Enabling Technology:
Neural silicon
Neuromorphic chips were pioneered by Carver Mead in the late eighties, when he developed the first silicon retina at Caltech. Extrapolating the doubling in computer performance that was occurring every eighteen months (Moore’s Law), Mead predicted correctly in 1990 that present-day computers would use ten million times more energy (per instruction) than the brain uses (per synaptic activation). He sought to close this efficieny-gap by building microelectronic circuits based on the brain. Mead succeeded in mimicking ion-flow across a neuron's membrane with electron-flow through a transistor's channel. This should not have come as a surprise: the same physical forces are at work in both cases!

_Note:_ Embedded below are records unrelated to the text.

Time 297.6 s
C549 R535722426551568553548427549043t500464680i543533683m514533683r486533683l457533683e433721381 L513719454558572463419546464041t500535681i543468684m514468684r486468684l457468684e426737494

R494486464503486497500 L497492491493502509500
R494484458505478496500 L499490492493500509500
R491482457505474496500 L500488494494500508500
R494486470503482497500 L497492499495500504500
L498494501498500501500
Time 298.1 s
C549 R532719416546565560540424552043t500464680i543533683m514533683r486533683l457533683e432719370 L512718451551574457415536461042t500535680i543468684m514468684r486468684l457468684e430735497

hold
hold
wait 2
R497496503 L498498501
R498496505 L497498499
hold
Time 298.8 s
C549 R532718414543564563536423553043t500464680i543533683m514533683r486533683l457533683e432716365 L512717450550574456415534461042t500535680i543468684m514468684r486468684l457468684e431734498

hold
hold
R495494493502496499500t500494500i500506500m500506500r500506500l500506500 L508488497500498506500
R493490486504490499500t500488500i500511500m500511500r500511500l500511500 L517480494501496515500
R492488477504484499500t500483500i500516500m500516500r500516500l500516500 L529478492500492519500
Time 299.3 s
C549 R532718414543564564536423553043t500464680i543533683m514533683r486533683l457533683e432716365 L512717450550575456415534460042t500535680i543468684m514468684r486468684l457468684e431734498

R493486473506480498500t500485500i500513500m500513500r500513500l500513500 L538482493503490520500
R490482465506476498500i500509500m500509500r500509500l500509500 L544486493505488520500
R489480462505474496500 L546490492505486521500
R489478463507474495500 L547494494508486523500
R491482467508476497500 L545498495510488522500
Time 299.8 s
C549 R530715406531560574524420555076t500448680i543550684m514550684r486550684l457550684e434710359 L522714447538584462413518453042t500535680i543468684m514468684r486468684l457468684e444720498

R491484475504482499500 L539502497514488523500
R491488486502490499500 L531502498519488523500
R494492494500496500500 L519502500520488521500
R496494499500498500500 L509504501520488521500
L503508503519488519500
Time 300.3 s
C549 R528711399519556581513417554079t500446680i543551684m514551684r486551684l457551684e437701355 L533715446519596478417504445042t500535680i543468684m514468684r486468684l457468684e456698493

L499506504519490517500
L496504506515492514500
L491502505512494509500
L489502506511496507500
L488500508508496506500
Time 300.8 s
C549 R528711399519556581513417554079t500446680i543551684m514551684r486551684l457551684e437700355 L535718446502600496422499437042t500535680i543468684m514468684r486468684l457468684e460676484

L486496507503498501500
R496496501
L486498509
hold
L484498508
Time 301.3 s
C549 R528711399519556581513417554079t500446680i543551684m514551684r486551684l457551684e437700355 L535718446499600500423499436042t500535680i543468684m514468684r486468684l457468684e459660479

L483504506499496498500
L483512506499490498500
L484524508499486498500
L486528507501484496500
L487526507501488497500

Instead of designing different electronic circuits to emulate each of a wide variety of ion-selective protein pores that stud neurons' membranes, as Mead did in his silicon retina, we came up with a versatile silicon model. This was possible with as few as eight transistors—thanks to the physical analogy. Some ion channels open quickly when the voltage across the membrane is high, others open slowly when the voltage is low, and everything in between. Nevertheless, the fraction that is open follows a sigmoid-curve as the membrane voltage changes and the time it takes to reach this new level follows a bell-curve. Our silicon model captures this behavior: computer-controlled bias voltages fit its "curves" to the desired ion-channel type. Its compact size allows millions of distinct ion-channel populations to be modeled with a single chip.A silicon neuron is an analog electronic circuit of transistors that mimic a real neuron's repertoire of ion-channels.
Recent breakthroughs in neuromorphic engineering make it possible to combine analog's real-time operation with digital's programmability, reaping the best of both worlds.
Instead of hardwiring the silicon neurons together, as Mead did in his silicon retina, we assigned them (and their synaptic targets) unique addresses. Every time a spike occurs, the chip outputs that neuron’s address. This address points to a memory location (RAM) that holds the synaptic target’s address. When this address is fed back into the chip, a post-synaptic potential is triggered at the target; assigning multiple memory locations to a neuron makes multiple synaptic targets possible. Encoding, translating, and decoding an address happens fast enough to route several million spikes per second, allowing a million connections to be made among a thousand silicon neurons. These softwires may be rerouted simply by overwriting the RAM’s look-up table, making it possible to specify any desired synaptic connectivity.